WASHINGTON — The U.S. Supreme Court has turned down an appeal by media companies of government restrictions on the ownership of a newspaper and broadcast station in the same market, leaving the rules in place and sending the contentious issue once again back to the Federal Communications Commission.
The FCC is in the midst of its periodic review of media ownership rules, which broadcasters and news organizations have argued are outdated in the Internet era. The agency relaxed some of the rules in 2007, after the last review. But an appeals court tossed out the looser regulations, which largely applied to the top 20 U.S. markets, saying the FCC hadn’t followed proper procedures in making the changes.
The Supreme Court on Friday declined to hear an appeal of that lower court ruling by Media General Inc., the National Assn. of Broadcasters, Tribune Co. (which owns the Los Angeles Times and KTLA-TV Channel 5) and other media companies.
Media General, Tribune and the broadcasters said they were disappointed. But both sides in the case had thought it unlikely the high court would accept an appeal that revolved around procedural issues.
“This was a long shot,” said Shaun Sheehan, vice president of Tribune Co., which owns multiple media properties in Los Angeles, Chicago, south Florida and Hartford, Conn. “We’re pursuing relief in any venue we can find.”
The Supreme Court’s decision will not affect Tribune’s expected emergence from bankruptcy in the coming months, he said.
The company has a permanent waiver from media ownership rules in Chicago and temporary waivers in the other three markets, pending the FCC’s broad review of the regulations. In December, the FCC proposed some changes to the rules similar to the 2007 revisions. After bankruptcy, Tribune’s owners must obtain new waivers from the FCC.
Since 1975, the FCC has banned so-called cross-ownership of newspapers and TV and radio stations in the same city. But it frequently has granted waivers.
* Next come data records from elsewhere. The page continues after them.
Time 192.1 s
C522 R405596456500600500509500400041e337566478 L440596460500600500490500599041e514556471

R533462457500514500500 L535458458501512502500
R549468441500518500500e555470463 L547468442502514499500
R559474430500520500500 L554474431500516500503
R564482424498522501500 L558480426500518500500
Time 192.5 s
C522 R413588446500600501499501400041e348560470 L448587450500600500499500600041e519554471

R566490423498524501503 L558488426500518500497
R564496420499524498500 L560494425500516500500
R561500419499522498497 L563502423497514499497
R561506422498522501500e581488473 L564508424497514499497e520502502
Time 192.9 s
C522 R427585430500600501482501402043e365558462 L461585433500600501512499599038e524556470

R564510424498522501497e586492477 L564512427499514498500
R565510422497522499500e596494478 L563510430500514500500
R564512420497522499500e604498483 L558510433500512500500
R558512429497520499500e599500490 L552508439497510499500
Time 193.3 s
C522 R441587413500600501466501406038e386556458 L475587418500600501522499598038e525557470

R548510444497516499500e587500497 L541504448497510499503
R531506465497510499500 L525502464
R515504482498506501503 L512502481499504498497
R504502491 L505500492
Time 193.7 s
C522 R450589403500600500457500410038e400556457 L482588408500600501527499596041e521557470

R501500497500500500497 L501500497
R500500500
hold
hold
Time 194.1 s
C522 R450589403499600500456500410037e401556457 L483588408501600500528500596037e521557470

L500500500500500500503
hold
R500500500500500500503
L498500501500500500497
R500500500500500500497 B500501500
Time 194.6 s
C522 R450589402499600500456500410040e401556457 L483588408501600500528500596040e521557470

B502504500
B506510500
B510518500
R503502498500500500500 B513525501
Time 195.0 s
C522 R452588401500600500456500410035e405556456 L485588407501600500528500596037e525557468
Media companies had argued to the Supreme Court that the rules were no longer needed because people have many more ways to access news. But public interest groups said the increased demand for wireless spectrum by telecommunications companies made media ownership rules important to preserving diverse voices on the public airwaves.
“The public still gives broadcasters exclusive use of this finite and valuable resource free of charge, as well as other important privileges, in exchange for certain, reasonable commitments,” said the Prometheus Radio Project and other groups that had challenged the FCC’s 2007 loosening of the rules.
In July, the U.S. 3rd Circuit Court of Appeals in Philadelphia rejected the looser rules because the FCC hadn’t given the public enough time to comment on the proposals. The appeals court also affirmed the ownership limits the FCC had left in place.
The FCC and the Justice Department argued the government had the right to limit ownership of public airwaves to ensure “the public has access to a multiplicity of information sources.” A spokesman for FCC Chairman Julius Genachowski declined to comment.